Santiago casi pudo notar como el mecate blanco de algodón se enredaba en su
dedo índice. Había estado ahorrando para comprar un trompo durante las últimas
semanas y ahora la luz del sol le regalaba el último peso que le faltaba.
Sonrió y siguió caminando entre el polvo de las calles de su pueblo.
El sol calentaba el negro alquitrán del asfalto y éste
abrasaba el aire que sorprendido culebreaba por encima de las calles de la
ciudad. Ronald miraba el espejismo en el horizonte que dibujaba el final de la
cuesta por dónde subía al taxi que le llevaba al aeropuerto. En ese aire
intrépido que se hacía visible ante sus ojos por el calor, Ronald se vio
rodeado de gentes de tez morena que le agradecían su esfuerzo y dedicación, su
altruismo para con ellos, los pobres desheredados de la tierra, que ahorita, y
gracias a él tendrían un pozo de agua en su comunidad. Casi pudo sentir sobre
su piel las sonrisas blancas, por el contraste de las pieles, de los más
pequeños del lugar. Sonrió y siguió cómodamente sentado en el taxi que le
llevaba al aeropuerto a través de las calles de la gran urbe.
El cursor, una rayita negra y vertical, parpadeaba sobre
el fondo blanco electrónico de la pantalla. La luz como azulada del monitor
iluminaba el rostro de Jamileth. Ya no quedaba nadie en la oficina, solamente
el celador escuchando la radio en la pequeña recepción de la casa que servía de
sede a la pequeña organización no gubernamental. El lugar dónde Jamileth
laboraba y de donde recibía un poco de dólares para sobrevivir con su chigüín
de cinco años. Acababa de leer el correo electrónico que confirmaba la hora de
llegada del vuelo que traía al técnico cooperante de la contraparte de su
organización en el norte. El nombre de Ronald había aparecido al final del
texto, en el centro de la pantalla, firmando el mensaje. El nombre de alguien
de quien tenía que inventar el rostro pues no conocía nada de él. Las únicas
pistas que tenía eran sus mensajes escritos con un lenguaje que no escapaba del
marco lógico que la relación requería. Jamileth estaba cansada, llevaba muchas
horas frente la computadora. Le ardían los ojos. En ese ardor apareció su
imagen, se miraba un poco mayor. Junto a ella un hombre le tenía la mano.

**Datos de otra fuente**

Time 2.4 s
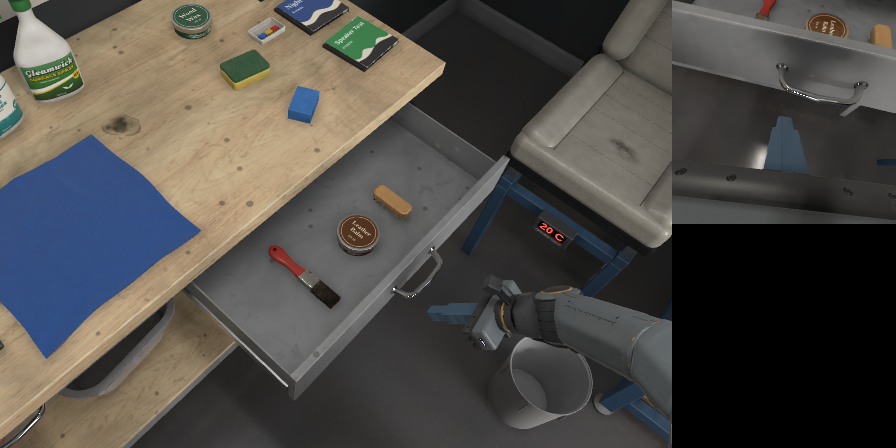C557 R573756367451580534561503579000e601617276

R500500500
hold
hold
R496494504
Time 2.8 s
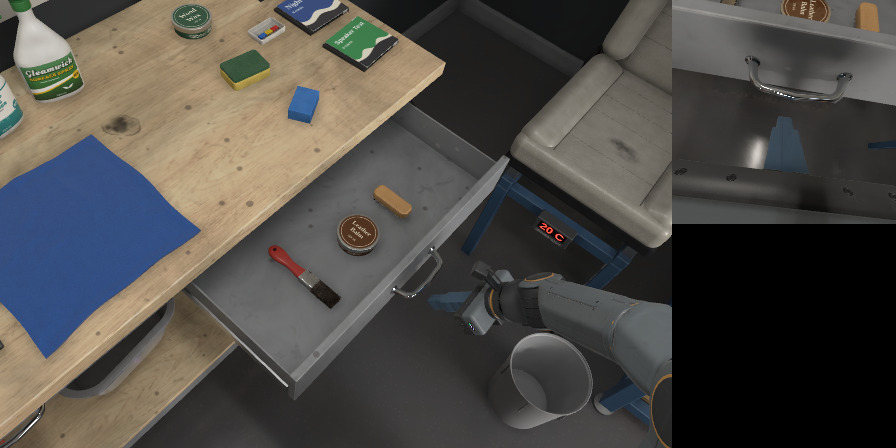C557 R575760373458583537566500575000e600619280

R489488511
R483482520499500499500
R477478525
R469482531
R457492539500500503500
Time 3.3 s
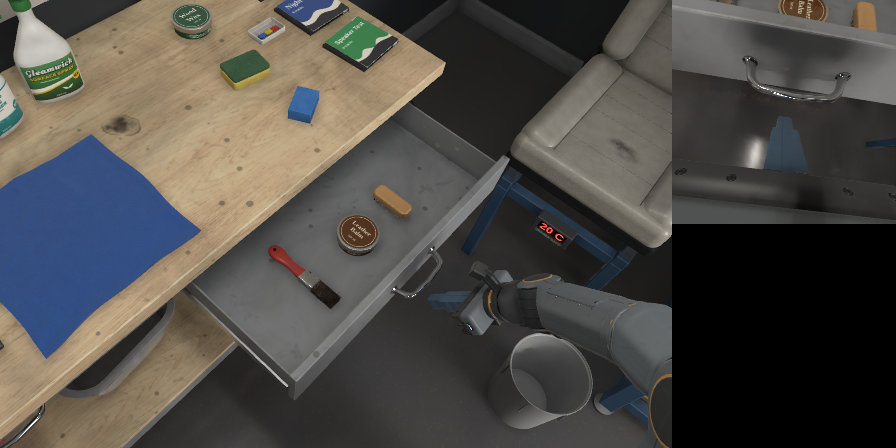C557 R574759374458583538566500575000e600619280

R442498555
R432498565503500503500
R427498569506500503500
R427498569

Estaban sentados, elegantemente vestidos, la marcha triunfal del avance de los
egipcios sobre los etíopes de la ópera Aida de Verdi amenizaba el momento. Era
la promoción de su hijo. El protector de pantalla oscureció su rostro y la sacó
del ensimismamiento. Movió el ratón y la luz de la computadora iluminó
tenuemente la sala de nuevo. Jamileth apagó la computadora. Recogió sus cosas.

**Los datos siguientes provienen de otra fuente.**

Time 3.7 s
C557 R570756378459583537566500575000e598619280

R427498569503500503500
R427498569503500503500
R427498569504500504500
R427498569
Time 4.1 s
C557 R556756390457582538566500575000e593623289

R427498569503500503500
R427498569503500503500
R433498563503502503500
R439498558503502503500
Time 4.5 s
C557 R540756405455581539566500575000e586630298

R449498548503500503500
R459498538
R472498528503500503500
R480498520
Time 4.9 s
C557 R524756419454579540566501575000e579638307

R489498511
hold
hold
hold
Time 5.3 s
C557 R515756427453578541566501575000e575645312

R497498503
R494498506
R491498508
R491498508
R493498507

Enllavó el cuartito dónde ella trabajaba y salió a la recepción. Dijo un “que
pase buenas noches don Apolinar” y salió. Llegó dónde su mamá para recoger a su
hijo y juntos platicando sobre sus cotidianidades se fueron a su casa. Allí
nadie les esperaba.
Santiago caminaba con un gran balde de agua sobre la
cabeza. Con el antebrazo en posición horizontal y la mano izquierda a la altura
de la cabeza se ayudaba a mantener el equilibrio sujetando el fondo del
recipiente. Con la mano derecha sujetaba la parte superior del balde. Recordaba
el día que habían inaugurado el pozo. A partir de ese día sólo tuvo que caminar
unos cien metros para halar agua. Recordaba también los meses que anduvo un
extranjero por el pueblo revisando la construcción del pozo. Parecía que se
llamaba Ronald pero todos le llamaban “gringo”. Se le veía ir de aquí para allá
quemado por el sol y brillante y resbaloso por el sudor.

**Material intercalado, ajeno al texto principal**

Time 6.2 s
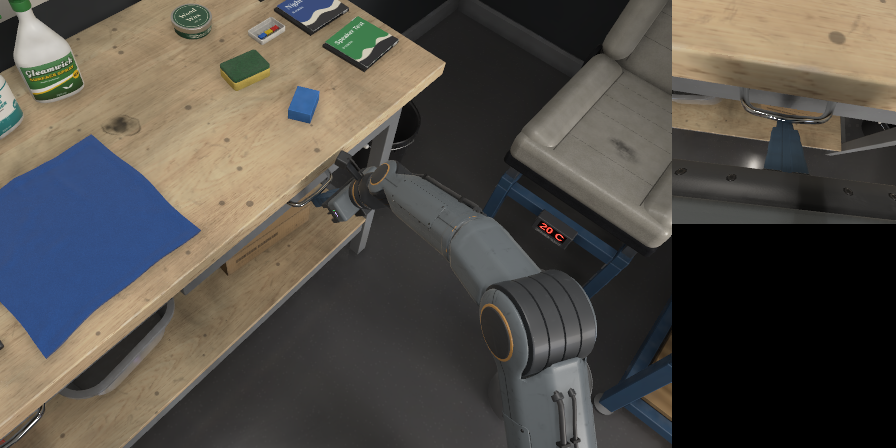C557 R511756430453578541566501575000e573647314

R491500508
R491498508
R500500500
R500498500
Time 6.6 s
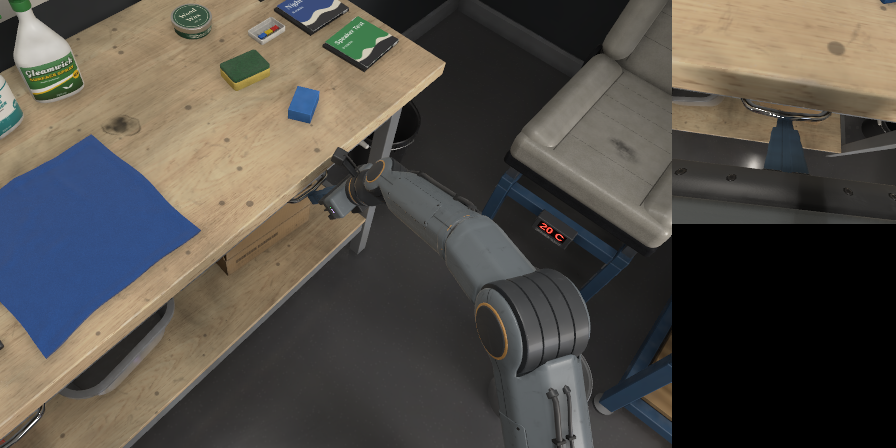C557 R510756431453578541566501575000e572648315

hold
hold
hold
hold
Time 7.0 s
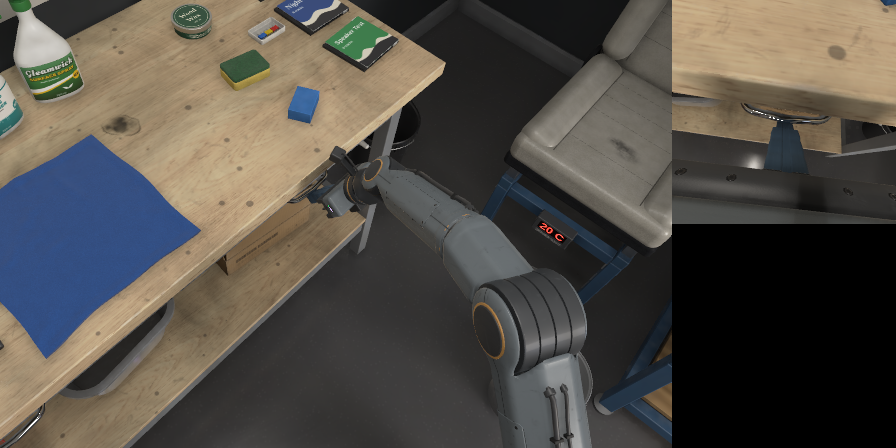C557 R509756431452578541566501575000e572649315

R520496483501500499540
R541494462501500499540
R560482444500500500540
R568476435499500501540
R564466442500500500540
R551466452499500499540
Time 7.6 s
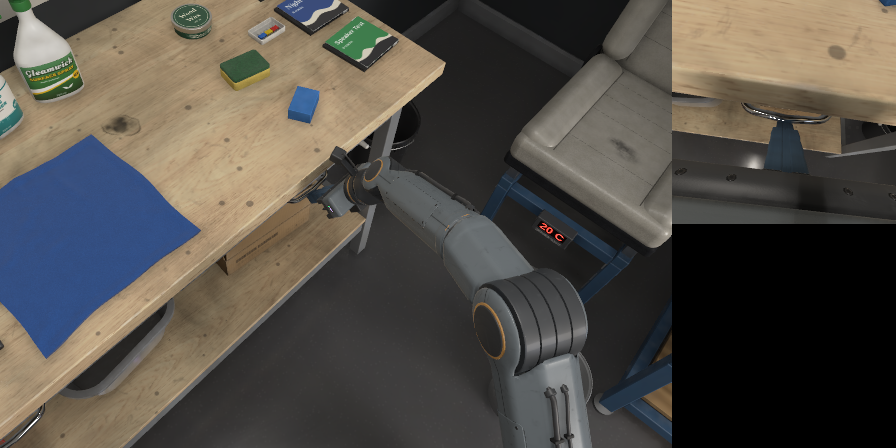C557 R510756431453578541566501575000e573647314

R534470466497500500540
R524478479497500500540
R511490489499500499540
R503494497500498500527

Ronald estaba elegantemente vestido en una lujosa sala de
conferencias. Ante él un grupo de personas miraba las fotografías que mostraban
los trabajos de construcción de unos pozos en algún país desconocido y la
sonrisa de algún que otro chaval o chavala acarreando agua en un balde sobre su
cabeza. Había estado apenas unos tres meses en ese país y ahorita estaba
presentando a su audiencia una conferencia sobre el trabajo realizado y los
principales problemas que achacan al país y la forma de solucionarlos. Durante
su estancia había hablado largamente con Jamileth. Él le había regalado
palabras como objetivos general y específicos, indicadores, actividades,
evaluación, ciclo del proyecto, efectividad… Ella le había hablado de su hijo,
de sus veinticinco años, de su trabajo. El parecía haberla escuchado, pero
ahora lo que ella le dijo no impregnaba su discurso. Al igual que cuando
hablaba con ella un “yo” iniciaba sus frases y poco de lo que no era de su
mundo particular entraba en sus ideas.
Jamileth había llegado al aeropuerto para recibirle y
prácticamente no se había separado de él en los tres meses que duró la visita
de Ronald. Para cumplir con su trabajo había descuidado un poco su vida
particular, la íntima. Procuró siempre tener listo lo que él demandaba en lo
referente al proyecto y organizó el tiempo libre del extranjero de manera que
éste se fuera completamente satisfecho del país. Le llevaron a conocer los
lugares más bellos. Parajes que muchos de los habitantes de la zona jamás
habían visitado y que con poca probabilidad visitarían. Pasear y hacer turismo
es un lujo que no se podían permitir. Un quehacer que no formaba parte de su
cultura. Tal vez un legado más de la situación actual del mundo. Una herencia
más de la historia que vivieron sus antepasados y de la situación de dominio
sobre sus tierras que tuvieron los antepasados de los extranjeros de occidente.
Jamileth había heredado un contexto que no le dificultaba viajar. A Ronald le
habían legado unas circunstancias que le facilitaban viajar. Tal vez los dos
viajaban pero no del mismo modo, el viaje de Jamileth era otro, al igual que su
mundo. Las oportunidades siguen sin ser las mismas para todos.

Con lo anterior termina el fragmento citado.